Find ways to stay present and resourceful; we want to lower the limbic response, stay aware of our options, remind ourselves of the control we have.
Below are some steps you can take at the moment to return to a calmer, more centered place when stressed:
- Breathe- yes, deep breathing can have a remarkable impact. Here’s a link to a technique called Box Breathing- it takes about 30 seconds, it’s easy, and no one in the room needs to know you’re doing it: Box Breathing to reduce stress
- Remind yourself of your strengths and your experience. When have you moved through challenging times in the past? And what within you allowed to succeed in those situations?
- Bring yourself back to the moment. Fear can be described as ‘energy focused on things in the future we cannot control’.So, one technique is to refocus your thoughts on what is right in front of you. Consider: Why am I feeling this way right now? How can I return to calm? What is one step I can take right now to help resolve the situation? Fear tends to freeze us so getting into positive action can be helpful. Oftentimes, stress is created when we feel we’ve lost control. A simple strategy is to remind yourself what you have control over. A technique: make a list, on paper if possible but even in your head, of the things you have control over, the areas where you have the ability to make decisions and have authority over your life. By redirecting your energy toward what you can control vs. everything in the world you cannot, you often can get back on track.
- Look for a way to help someone else, even for a short time. By focusing outward on the welfare of others, we can often change how we’re perceiving our own situation.

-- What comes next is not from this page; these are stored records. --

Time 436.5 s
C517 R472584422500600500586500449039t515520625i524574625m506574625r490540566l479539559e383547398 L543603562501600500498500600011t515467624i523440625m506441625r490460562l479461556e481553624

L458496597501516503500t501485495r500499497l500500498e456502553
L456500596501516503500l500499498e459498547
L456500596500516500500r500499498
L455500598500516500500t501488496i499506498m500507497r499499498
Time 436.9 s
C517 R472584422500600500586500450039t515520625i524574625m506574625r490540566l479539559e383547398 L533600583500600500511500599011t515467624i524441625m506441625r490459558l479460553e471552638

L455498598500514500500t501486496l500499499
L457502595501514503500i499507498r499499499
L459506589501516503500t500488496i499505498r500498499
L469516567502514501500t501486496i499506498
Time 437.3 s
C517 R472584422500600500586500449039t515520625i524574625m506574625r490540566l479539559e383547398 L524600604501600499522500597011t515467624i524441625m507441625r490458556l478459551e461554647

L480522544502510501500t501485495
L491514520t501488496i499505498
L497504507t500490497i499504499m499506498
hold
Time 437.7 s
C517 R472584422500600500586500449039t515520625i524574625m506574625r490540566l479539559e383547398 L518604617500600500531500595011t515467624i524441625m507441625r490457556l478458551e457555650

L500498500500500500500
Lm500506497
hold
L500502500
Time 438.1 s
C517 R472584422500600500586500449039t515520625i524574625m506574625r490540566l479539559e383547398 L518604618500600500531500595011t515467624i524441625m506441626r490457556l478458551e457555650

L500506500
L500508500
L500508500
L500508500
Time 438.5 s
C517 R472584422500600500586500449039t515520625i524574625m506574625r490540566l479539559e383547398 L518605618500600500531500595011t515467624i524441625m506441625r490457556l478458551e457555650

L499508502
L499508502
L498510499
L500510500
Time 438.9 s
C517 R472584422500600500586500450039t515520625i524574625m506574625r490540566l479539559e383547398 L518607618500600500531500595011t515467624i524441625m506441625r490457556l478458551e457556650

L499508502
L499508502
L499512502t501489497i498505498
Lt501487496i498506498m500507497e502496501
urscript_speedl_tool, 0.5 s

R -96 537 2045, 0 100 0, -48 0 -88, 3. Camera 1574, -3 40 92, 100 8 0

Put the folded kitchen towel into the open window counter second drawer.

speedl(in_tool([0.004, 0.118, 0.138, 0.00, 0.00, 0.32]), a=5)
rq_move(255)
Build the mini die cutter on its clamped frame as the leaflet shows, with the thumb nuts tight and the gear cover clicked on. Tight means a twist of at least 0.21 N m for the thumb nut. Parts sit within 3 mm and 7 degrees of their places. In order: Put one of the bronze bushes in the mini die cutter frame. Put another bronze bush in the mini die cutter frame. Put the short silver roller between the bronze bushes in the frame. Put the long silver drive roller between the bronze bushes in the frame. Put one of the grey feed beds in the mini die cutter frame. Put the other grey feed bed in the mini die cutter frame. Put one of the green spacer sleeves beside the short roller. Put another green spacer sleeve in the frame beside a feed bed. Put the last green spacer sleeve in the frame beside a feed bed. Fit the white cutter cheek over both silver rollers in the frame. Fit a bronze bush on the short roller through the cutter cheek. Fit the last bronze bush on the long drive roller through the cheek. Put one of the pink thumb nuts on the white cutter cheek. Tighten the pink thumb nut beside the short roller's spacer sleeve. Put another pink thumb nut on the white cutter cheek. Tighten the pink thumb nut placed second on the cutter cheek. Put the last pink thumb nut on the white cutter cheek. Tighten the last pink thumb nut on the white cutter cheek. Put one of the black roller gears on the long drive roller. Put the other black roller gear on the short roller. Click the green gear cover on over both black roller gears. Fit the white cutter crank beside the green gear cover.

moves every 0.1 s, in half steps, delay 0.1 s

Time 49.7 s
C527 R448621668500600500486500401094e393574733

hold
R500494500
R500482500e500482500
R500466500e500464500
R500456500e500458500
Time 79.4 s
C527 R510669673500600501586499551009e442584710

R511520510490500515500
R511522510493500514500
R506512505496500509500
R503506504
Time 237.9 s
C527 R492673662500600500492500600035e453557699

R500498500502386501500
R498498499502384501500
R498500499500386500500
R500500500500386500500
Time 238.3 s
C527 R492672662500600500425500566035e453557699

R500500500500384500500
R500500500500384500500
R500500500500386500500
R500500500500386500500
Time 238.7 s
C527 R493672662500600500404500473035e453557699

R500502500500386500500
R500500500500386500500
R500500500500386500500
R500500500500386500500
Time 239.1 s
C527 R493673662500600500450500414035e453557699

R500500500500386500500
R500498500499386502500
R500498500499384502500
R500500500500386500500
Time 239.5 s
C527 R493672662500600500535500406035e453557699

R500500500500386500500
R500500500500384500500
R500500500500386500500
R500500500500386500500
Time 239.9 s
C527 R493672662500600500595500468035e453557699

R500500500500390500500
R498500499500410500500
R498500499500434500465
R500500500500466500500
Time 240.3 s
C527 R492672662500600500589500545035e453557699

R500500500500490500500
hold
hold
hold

- Self-compassion- this sounds squishy, I know. But give yourself a break. We all feel stress and we all stress about different things. So, let go of the self-talk that says you’re weak if you are having a hard time focusing; that’s just a story and it isn’t helpful. In fact, you’re being human.
Vanquishing the Evil
As a leader, one evil appears when you do not recognize that you can control and alleviate the stress of others. When you don't recognize that it’s been prolonged without rest. When you don't recognize that it’s an expected characteristic of the environment that you create and allow. So, leaders need to look at the experience they're creating for their teams and look for ways to reduce stress and suffering.
So, the (capital E) EVIL, in this case, isn’t the stress; it’s our desire to ignore it when things feel wrong. When we learn how to avoid being triggered, when we’re able to stay calm in new and challenging situations, when we stay quick in our thinking, When we see others struggling and we are present for them, even if we cannot solve the issue for them. THEN we are growing as human beings and able to lead from a more powerful and authentic and inspiring place.